Recensito il 30/06/2023

“Eh, auguri mamma. Vorrei farti davvero quello piú grande: ti auguro di dimenticare. Di allontanarti da certe cose, ché gli anni sono passati, non sono piú una ferita da rimarginare con l'acqua ossigenata. La voragine si è chiusa, lo vedo io da qui, la vita è andata avanti, va avanti comunque, anche se noi non lo vogliamo. È andata avanti per me, che negli ultimi sei anni non ci ho capito molto. E andata avanti pure per te.

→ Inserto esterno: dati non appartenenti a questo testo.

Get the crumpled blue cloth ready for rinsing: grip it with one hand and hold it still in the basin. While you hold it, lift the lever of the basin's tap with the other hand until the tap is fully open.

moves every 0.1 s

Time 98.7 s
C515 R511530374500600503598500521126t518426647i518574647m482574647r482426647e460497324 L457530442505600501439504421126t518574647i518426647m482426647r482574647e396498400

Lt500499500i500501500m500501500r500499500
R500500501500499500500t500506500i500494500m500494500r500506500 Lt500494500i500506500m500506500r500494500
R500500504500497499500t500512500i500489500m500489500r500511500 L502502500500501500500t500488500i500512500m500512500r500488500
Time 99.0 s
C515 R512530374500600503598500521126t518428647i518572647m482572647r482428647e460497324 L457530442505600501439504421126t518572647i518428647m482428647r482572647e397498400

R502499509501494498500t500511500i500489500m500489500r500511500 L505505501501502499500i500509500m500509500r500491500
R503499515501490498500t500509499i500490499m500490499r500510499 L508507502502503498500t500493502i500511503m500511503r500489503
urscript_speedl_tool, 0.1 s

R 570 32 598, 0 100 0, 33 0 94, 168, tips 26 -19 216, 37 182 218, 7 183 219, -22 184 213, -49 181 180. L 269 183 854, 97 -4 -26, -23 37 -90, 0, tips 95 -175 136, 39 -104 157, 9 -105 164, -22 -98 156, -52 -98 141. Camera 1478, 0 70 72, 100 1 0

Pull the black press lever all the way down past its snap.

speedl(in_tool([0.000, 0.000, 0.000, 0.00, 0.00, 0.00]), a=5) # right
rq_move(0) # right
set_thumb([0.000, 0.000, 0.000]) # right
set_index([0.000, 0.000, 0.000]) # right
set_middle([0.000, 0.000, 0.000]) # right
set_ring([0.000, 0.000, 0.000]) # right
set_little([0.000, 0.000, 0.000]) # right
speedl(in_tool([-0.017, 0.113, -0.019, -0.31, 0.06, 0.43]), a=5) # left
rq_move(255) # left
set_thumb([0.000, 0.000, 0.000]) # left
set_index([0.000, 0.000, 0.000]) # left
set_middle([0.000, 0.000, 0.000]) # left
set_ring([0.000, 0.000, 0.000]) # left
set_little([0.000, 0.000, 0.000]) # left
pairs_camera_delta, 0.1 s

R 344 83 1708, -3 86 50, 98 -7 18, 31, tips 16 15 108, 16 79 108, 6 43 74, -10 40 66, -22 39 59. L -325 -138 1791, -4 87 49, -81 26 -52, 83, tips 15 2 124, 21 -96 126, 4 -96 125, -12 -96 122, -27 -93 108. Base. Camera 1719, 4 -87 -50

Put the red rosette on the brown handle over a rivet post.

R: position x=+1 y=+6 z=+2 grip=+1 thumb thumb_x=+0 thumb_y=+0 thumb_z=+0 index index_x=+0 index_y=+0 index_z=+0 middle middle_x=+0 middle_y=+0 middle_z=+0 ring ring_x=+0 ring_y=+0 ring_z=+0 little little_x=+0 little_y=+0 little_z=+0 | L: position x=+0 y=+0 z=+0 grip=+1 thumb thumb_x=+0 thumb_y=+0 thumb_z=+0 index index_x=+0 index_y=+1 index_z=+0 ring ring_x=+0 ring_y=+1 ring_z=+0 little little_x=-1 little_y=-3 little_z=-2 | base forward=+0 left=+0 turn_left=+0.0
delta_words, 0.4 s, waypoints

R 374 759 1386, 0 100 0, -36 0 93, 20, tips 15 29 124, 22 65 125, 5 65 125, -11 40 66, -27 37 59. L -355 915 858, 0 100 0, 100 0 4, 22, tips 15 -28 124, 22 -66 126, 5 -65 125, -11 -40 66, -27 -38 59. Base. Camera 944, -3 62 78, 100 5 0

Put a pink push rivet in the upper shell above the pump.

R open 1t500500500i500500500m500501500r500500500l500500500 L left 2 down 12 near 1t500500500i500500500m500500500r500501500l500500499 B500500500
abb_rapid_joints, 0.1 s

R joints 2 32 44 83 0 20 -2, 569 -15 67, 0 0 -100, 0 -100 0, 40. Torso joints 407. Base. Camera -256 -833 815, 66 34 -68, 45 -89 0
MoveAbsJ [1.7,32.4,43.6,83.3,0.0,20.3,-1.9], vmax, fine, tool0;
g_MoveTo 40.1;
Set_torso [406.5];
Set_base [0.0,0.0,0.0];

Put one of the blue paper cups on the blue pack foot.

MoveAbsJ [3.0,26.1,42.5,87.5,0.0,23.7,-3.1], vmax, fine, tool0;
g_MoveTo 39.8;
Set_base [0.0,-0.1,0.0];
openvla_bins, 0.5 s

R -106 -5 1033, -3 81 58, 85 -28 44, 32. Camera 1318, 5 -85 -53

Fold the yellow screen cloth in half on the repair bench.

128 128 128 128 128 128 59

Lo so che non c'è giorno in cui tu non ti corroda, quando fingi di essere viva nei tuoi corsi di yoga, pilates, nelle tue escursioni per parchi naturali. Con i tuoi compagni, che cambi fingendo la noia, solo perché non sono la tua prima scelta. La tua generazione era programmata per una scelta e una soltanto, promessa indissolubile con sé stessi, per la quale si sono fatti debiti, economici e morali, con il futuro. Lo so che nei viaggi prenotati all'agenzia della tua amica c'è solo la voglia di simulare un'indipendenza fatta di chilometri, ristorantini francesi, austriaci, spagnoli, che baratteresti tutta la vita per quell'ora passata a preparare la cena per me e papà. Lo so, e per questo ogni volta che ti vedo brindare alla salute di chi la salute te l'ha strappata via, vorrei solo darti un bacio sulla fronte, spegnerti quel sorriso elettrico che hai stropicciato sulla faccia e dirti di slacciare le cinture, è finita. Per me è a posto cosí. Dovrebbe esserlo anche per te, ormai”. (pag 17)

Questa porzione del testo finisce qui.